Finds success as racehorse trainer

By: Ken Weingartner
   Anthony Nini was a frequent visitor to the winner’s circle during his lifetime. Thanks to the work of his daughter, Janice, his spirit lives on there.
   Ms. Nini trains Thoroughbred racehorses, following in the footsteps of her late father, who was one of the leading breeders and owners in New Jersey. Mr. Nini, who with his wife, Joanne, owned Narrowbrook Farm on Windsor Road in Washington Township, died in September 1999 after a lengthy illness.
   “The only thing I’m not happy about is that I miss Dad,” Ms. Nini said after training her horses at Monmouth Park on Saturday morning. “Every time I win a race I get emotional because he would’ve been happy. I think he was happy I took an interest in it.”
   Ms. Nini has 10 horses stabled at Monmouth for the summer meet. She also has two horses at Philadelphia Park, two in Maryland and seven at Narrowbrook Farm.
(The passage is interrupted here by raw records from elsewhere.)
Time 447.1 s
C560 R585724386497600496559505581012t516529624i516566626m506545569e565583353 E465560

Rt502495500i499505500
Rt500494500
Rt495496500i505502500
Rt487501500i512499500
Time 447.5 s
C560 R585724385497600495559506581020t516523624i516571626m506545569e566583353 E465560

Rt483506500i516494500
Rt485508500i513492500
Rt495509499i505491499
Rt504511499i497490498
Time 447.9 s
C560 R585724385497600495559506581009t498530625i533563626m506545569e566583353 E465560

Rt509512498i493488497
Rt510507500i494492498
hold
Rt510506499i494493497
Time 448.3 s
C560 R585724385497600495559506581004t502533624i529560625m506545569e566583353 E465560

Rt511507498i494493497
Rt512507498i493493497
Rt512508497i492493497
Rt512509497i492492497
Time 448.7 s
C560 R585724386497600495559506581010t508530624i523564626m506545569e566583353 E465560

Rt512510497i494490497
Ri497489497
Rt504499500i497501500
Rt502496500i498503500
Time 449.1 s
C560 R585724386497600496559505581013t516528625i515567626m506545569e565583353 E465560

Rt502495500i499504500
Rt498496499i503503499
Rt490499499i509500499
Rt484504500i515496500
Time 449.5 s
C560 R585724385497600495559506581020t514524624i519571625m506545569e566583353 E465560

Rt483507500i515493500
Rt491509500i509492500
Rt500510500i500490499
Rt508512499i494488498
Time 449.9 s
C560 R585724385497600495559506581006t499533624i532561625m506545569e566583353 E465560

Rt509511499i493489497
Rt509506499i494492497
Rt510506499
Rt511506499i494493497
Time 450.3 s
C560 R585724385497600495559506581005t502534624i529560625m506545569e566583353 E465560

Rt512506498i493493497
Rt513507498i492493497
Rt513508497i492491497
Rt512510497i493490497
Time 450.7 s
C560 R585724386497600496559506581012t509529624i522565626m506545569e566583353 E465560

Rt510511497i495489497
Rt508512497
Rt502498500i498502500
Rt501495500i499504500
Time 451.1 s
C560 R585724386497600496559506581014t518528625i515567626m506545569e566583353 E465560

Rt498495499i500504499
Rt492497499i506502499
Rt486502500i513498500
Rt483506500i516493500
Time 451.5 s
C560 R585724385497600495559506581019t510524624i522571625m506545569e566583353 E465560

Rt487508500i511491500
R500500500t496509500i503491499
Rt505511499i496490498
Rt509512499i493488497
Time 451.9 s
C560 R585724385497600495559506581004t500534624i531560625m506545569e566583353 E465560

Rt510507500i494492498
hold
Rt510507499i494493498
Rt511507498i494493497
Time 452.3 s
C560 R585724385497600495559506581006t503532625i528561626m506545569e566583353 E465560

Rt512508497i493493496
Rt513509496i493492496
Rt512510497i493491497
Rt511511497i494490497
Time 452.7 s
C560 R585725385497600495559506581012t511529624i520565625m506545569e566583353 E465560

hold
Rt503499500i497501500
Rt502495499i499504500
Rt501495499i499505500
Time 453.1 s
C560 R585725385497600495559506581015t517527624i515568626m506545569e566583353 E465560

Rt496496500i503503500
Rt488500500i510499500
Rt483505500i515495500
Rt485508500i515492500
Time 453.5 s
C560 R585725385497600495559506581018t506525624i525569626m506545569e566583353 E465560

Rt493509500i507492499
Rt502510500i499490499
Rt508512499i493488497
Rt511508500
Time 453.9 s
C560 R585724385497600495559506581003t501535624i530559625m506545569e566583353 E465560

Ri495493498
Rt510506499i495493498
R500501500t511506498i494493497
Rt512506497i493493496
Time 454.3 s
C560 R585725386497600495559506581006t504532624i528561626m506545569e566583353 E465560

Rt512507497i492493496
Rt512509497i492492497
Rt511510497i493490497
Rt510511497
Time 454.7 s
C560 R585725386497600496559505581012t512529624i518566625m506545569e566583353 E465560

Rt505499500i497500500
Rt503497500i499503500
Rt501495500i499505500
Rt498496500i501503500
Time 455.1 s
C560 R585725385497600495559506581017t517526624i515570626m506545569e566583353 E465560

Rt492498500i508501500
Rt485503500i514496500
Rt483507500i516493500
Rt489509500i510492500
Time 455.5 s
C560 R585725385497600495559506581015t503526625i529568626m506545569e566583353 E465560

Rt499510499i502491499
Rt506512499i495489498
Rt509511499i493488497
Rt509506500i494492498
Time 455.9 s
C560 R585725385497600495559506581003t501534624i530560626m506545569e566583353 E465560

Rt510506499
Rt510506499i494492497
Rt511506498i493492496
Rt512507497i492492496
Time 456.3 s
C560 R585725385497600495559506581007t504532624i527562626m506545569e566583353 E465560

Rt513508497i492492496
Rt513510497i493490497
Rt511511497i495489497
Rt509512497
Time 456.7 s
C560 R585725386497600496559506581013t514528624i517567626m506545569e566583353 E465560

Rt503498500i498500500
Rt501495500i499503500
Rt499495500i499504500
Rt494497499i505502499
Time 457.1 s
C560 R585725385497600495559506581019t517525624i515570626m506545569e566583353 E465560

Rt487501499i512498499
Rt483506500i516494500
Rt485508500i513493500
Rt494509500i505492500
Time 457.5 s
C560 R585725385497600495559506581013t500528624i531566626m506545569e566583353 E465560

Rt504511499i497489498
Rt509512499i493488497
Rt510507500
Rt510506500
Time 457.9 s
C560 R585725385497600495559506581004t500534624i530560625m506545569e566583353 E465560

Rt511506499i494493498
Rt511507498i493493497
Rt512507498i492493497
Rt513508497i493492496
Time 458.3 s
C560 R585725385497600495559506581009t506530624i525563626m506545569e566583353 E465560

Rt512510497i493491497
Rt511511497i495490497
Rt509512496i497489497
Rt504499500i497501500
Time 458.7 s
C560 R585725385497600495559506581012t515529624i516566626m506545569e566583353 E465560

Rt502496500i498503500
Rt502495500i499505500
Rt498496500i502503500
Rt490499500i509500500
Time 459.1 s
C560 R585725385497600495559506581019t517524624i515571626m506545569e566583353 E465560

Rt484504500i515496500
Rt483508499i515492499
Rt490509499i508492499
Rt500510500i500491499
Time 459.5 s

   Her interest in horses, obviously, stems from her father. As a child, Ms. Nini would get up at 4:30 a.m. to help feed the horses and clean stalls before going to school.
   “I was in love with the farm,” said Ms. Nini, who grew up in Princeton. “I couldn’t wait to get out there. I kept saying to Dad that I wanted to be a trainer.”
   Mr. Nini had other ideas, however. He wanted all his children to attend college, something no other generation of Ninis had done.
   “They didn’t want us on the backstretch,” Ms. Nini said. “My parents’ families were from Italy. They were all farmers. They never forgot it was a tough life. They wanted something better for us.”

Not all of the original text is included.